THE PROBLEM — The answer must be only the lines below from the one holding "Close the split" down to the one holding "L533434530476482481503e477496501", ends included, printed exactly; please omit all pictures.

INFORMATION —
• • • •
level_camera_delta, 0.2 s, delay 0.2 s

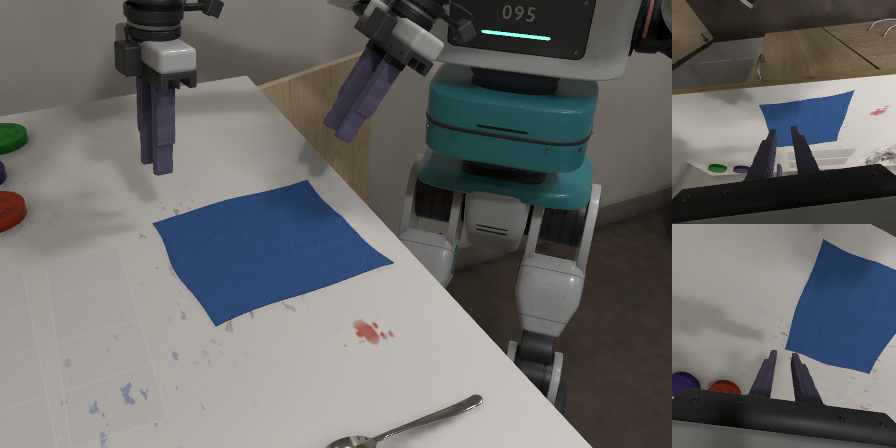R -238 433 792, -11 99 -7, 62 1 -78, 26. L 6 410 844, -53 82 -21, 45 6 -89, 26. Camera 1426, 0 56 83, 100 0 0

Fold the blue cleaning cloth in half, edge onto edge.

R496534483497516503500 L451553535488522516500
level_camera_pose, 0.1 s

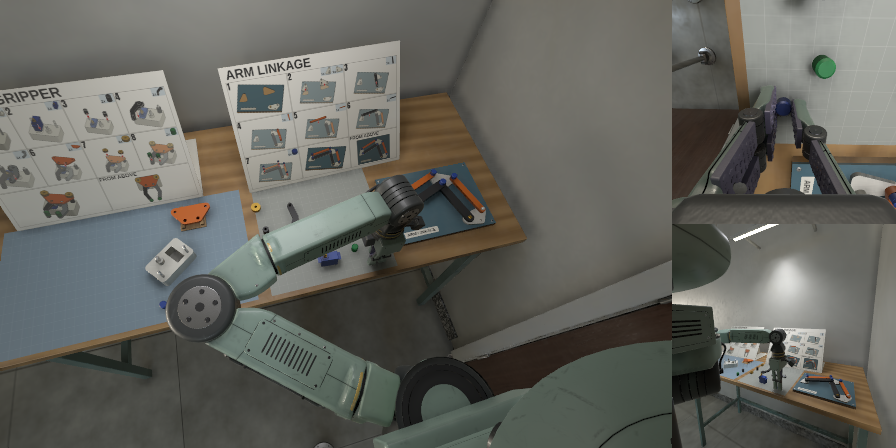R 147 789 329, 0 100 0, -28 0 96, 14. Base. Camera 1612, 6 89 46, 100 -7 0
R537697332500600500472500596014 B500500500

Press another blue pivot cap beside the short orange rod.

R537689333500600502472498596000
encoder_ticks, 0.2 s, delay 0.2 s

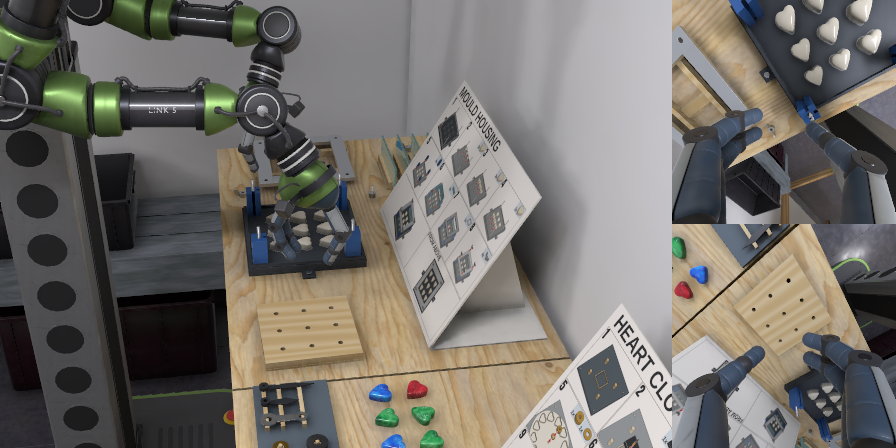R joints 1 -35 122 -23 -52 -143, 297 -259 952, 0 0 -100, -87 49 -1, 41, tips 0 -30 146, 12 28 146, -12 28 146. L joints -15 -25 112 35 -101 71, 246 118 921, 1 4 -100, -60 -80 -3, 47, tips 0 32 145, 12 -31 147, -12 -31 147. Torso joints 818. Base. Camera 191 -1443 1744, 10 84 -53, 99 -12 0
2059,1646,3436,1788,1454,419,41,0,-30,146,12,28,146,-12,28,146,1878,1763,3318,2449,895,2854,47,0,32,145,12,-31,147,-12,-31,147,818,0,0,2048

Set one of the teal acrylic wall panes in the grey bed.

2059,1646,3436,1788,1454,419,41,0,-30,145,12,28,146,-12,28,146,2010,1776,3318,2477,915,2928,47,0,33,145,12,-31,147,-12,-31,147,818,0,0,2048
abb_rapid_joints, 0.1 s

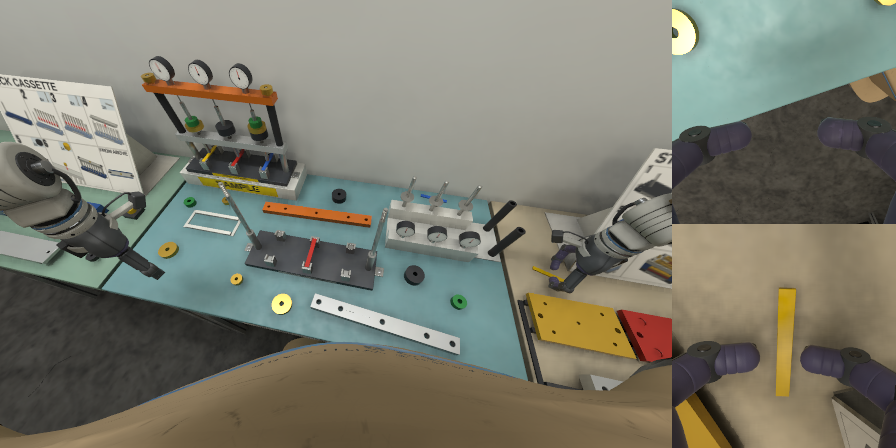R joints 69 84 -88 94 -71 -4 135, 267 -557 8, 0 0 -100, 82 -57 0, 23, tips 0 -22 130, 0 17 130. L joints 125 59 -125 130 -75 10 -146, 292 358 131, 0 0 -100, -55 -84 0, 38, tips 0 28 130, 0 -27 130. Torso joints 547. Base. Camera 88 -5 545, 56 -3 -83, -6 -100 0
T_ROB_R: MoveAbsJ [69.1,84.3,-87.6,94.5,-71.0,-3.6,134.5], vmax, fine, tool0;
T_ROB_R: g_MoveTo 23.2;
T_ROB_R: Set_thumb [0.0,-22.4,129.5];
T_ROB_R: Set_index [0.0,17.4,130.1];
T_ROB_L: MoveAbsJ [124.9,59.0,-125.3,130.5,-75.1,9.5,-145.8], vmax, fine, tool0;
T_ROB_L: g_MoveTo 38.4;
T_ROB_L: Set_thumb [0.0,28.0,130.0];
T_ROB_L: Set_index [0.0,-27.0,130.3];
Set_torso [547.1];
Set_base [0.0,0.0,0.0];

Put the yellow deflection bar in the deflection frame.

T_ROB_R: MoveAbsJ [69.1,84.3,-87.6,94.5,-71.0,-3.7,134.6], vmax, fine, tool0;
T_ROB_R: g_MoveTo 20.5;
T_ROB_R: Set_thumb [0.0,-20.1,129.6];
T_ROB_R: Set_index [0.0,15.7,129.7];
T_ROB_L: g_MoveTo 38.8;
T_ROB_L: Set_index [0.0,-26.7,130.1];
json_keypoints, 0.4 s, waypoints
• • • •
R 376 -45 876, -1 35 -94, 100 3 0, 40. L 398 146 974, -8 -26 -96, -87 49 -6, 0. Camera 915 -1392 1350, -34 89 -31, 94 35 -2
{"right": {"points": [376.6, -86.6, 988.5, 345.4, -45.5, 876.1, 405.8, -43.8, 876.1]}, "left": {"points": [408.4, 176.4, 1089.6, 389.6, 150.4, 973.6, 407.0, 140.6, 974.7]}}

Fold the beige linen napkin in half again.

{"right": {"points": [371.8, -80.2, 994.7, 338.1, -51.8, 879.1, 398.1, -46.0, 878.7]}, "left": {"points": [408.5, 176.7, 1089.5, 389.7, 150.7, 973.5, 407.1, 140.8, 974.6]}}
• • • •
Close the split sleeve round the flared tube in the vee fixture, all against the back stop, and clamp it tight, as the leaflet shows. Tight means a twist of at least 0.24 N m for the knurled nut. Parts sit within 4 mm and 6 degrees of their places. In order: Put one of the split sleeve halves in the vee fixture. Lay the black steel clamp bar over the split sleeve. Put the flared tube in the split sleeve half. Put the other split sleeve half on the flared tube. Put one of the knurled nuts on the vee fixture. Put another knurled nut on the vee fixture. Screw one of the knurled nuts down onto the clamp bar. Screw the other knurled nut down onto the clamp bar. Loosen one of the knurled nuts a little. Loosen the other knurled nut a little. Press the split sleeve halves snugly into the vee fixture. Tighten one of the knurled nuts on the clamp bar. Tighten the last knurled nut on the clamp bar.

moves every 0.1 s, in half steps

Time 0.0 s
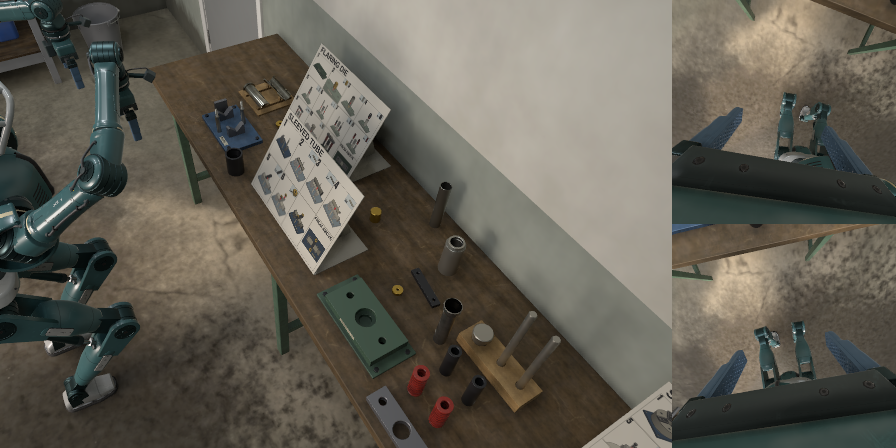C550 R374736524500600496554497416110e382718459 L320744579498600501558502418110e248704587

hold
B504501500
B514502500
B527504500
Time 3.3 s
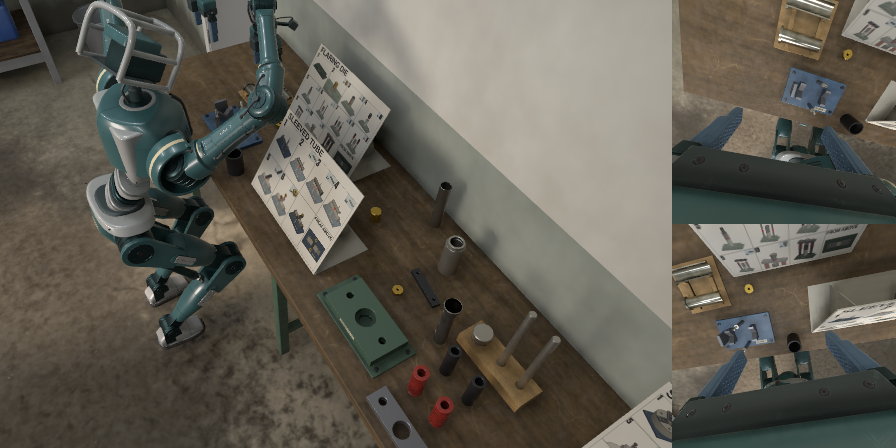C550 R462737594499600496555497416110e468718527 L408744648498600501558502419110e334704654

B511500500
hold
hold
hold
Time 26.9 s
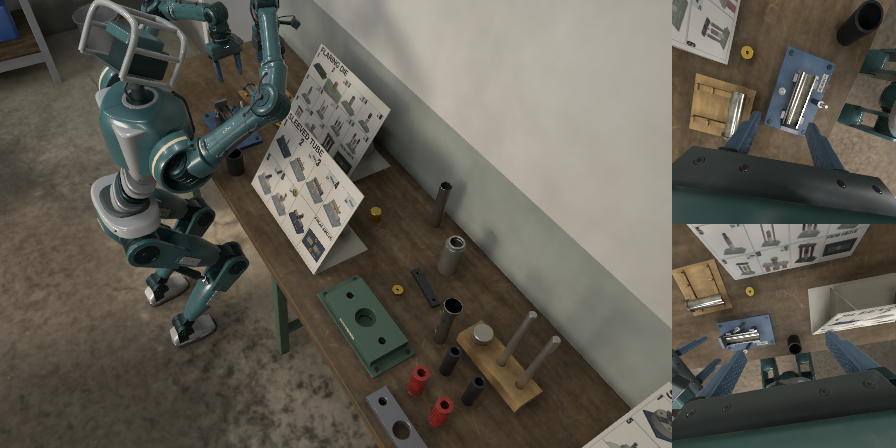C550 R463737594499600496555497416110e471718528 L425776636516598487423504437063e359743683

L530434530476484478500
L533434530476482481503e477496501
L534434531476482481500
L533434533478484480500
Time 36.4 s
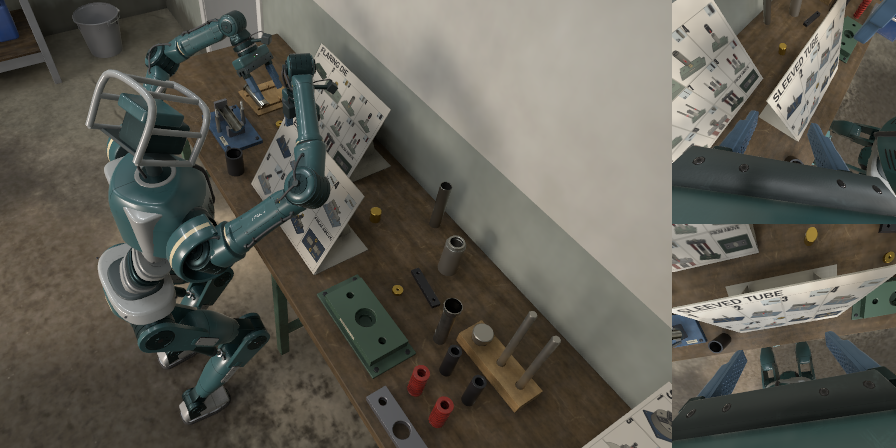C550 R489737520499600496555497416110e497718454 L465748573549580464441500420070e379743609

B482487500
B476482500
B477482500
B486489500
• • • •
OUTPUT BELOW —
Close the split sleeve round the flared tube in the vee fixture, all against the back stop, and clamp it tight, as the leaflet shows. Tight means a twist of at least 0.24 N m for the knurled nut. Parts sit within 4 mm and 6 degrees of their places. In order: Put one of the split sleeve halves in the vee fixture. Lay the black steel clamp bar over the split sleeve. Put the flared tube in the split sleeve half. Put the other split sleeve half on the flared tube. Put one of the knurled nuts on the vee fixture. Put another knurled nut on the vee fixture. Screw one of the knurled nuts down onto the clamp bar. Screw the other knurled nut down onto the clamp bar. Loosen one of the knurled nuts a little. Loosen the other knurled nut a little. Press the split sleeve halves snugly into the vee fixture. Tighten one of the knurled nuts on the clamp bar. Tighten the last knurled nut on the clamp bar.

moves every 0.1 s, in half steps

Time 0.0 s
C550 R374736524500600496554497416110e382718459 L320744579498600501558502418110e248704587

hold
B504501500
B514502500
B527504500
Time 3.3 s
C550 R462737594499600496555497416110e468718527 L408744648498600501558502419110e334704654

B511500500
hold
hold
hold
Time 26.9 s
C550 R463737594499600496555497416110e471718528 L425776636516598487423504437063e359743683

L530434530476484478500
L533434530476482481503e477496501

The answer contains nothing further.